Aguilar: Learning from Himamaylan’s food basket

Aguilar: Learning from Himamaylan’s food basket

AS A freelance consultant in local governance and organizational development over the last 10 years I must have already engaged with over 200 cities and municipalities in the Philippines providing capacity development training that were tailor-fitted to their needs.

One of my methods in teaching local government units (LGUs) is to share best practices of some local government leaders who introduced innovations that made a great impact in their locality. Allow me then to share one of the success stories in local governance that I personally witnessed.

I had a short consultancy stint with Himamaylan City during the pandemic and while I was engaging with the said LGU I saw one best practice that the local mayor there successfully put in place –- The Himamaylan Food Basket. I would say it was the first ever 100% LGU-funded and run food basket in the Philippines and is worth replicating in all LGUs even after the pandemic.

What started as just an auxiliary feeding program for Day Care pupils developed into a comprehensive food sufficiency program for the whole city as a response to hunger felt at the height of the Enhanced Community Quarantine (ECQ).

It started when Mayor Raymund Tongson built a community kitchen. But after realizing that the said kitchen was only enough to feed the frontliners but not large enough to feed the poorest of the poor, he conceptualized the Himamaylan Food Basket to fill in the huge gap of food insufficiency.

With the funding from both the City Agriculture’s Office and the City Mayor’s Office, the Himamaylan Food Basket was made into three strands; the Demo Farm, the Agro-food Production Hub, and the Barangay-based Gardening Program.

The 1.4 hectare Demo Farm was able to sustain the weekly need of the Community Kitchen in providing food for all frontliners including indigent PWDs, and marginalized senior citizens.

The 17-hectare Tree Park run by the city which was idle for the longest time was converted into an agro-food production hub and was cultivated to augment food insufficiency. True to its intended purpose, the Tree Park became the main food supplier of the city-run Community Kitchen as well as for LGU-initiated relief operations that provided food to the poorest of the poor.

A barangay-based community garden program was also launched. It was a program where idle lands in the barangays were cultivated. The City Agriculture provided for the seeds and technical services to whoever wanted to cultivate their own idle lands. All harvested products went to those who till the land.

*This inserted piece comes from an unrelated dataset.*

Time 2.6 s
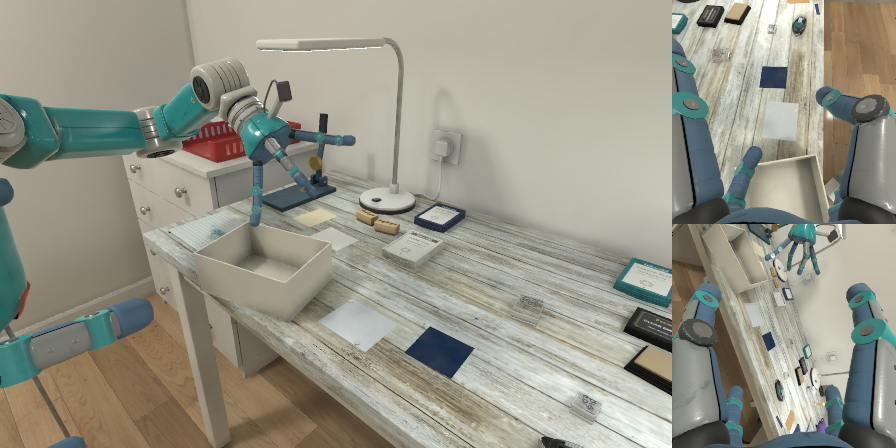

More than the quick fill on the stomach and food rations at home, the Himamaylan Food Basket has brought out a new energized community. It ignited a morale boost for the whole city that was once beset by backwardness and passivity.

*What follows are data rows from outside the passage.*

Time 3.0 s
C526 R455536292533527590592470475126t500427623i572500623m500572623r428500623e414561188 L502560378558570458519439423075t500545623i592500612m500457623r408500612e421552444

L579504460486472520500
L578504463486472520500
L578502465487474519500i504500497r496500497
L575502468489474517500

On the first two years of launching the program, Himamaylan Food Basket was successful in providing supplementary rations twice a week to over 15,000 indigents especially at the height of the Covid-19 pandemic.

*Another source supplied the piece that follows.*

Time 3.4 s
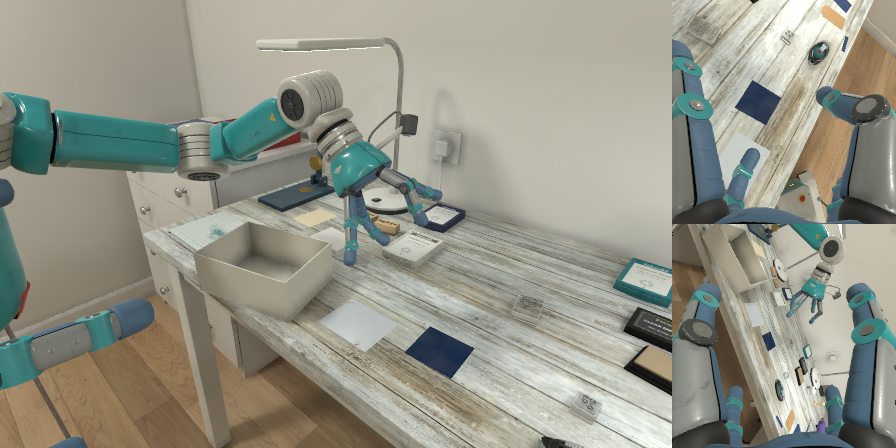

Aside from the marginalized sectors, the beneficiaries of the supplementary rations from the Himamaylan Food Basket included national agencies such as the Philippine National Police, the Bureau of Jail Management and Penology and other frontline agencies locating in the city. The strong support of the LGU to these frontline service providers has created a strong collective spirit of cooperation in working together for the Himamaylanons and has established a renewed confidence to the local government.

Himamaylan Food Basket has made the city resilient in the adverse effect of the pandemic and has ignited confidence among the public in rising above the situation and forging a more vibrant city for a better Himamaylan.

Indeed, an ounce of creativity and innovation can make a great impact. I could only hope that our newly elected officials in the different LGUs all over the Philippines can see that if they know how to use the powers vested in them by the people just like how Mayor Raymund Tongson did in Himamaylan, then they too can alter the course of history in their localities and change the lives of their constituents for the better.